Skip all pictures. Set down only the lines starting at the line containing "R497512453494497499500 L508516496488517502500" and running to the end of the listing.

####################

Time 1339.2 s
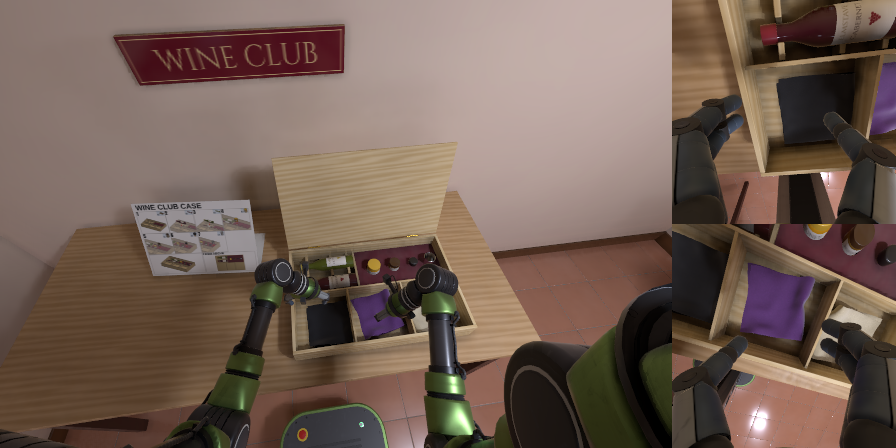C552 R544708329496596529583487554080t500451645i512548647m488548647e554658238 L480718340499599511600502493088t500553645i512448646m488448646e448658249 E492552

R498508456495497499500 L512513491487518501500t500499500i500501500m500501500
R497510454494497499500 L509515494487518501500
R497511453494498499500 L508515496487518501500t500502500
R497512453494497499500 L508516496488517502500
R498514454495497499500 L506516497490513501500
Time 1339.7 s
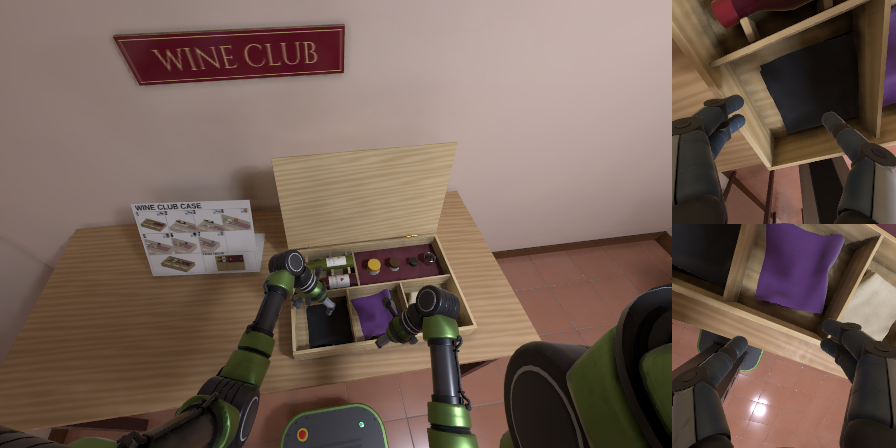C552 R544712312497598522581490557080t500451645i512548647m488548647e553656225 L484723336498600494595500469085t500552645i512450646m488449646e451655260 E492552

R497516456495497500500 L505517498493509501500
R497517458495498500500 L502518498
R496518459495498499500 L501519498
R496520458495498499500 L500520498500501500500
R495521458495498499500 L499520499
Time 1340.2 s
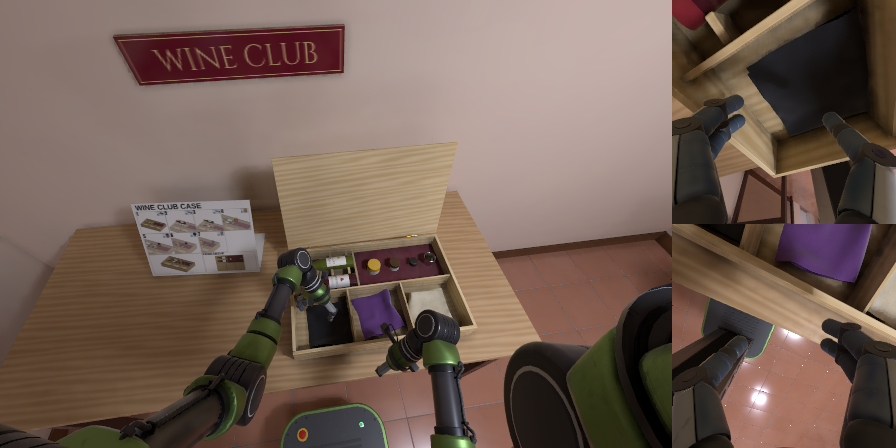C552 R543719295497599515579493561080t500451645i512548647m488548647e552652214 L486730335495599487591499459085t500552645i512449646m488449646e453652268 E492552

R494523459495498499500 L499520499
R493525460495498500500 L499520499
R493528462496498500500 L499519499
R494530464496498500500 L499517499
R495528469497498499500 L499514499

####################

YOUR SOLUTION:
R497512453494497499500 L508516496488517502500
R498514454495497499500 L506516497490513501500
Time 1339.7 s
C552 R544712312497598522581490557080t500451645i512548647m488548647e553656225 L484723336498600494595500469085t500552645i512450646m488449646e451655260 E492552

R497516456495497500500 L505517498493509501500
R497517458495498500500 L502518498
R496518459495498499500 L501519498
R496520458495498499500 L500520498500501500500
R495521458495498499500 L499520499
Time 1340.2 s
C552 R543719295497599515579493561080t500451645i512548647m488548647e552652214 L486730335495599487591499459085t500552645i512449646m488449646e453652268 E492552

R494523459495498499500 L499520499
R493525460495498500500 L499520499
R493528462496498500500 L499519499
R494530464496498500500 L499517499
R495528469497498499500 L499514499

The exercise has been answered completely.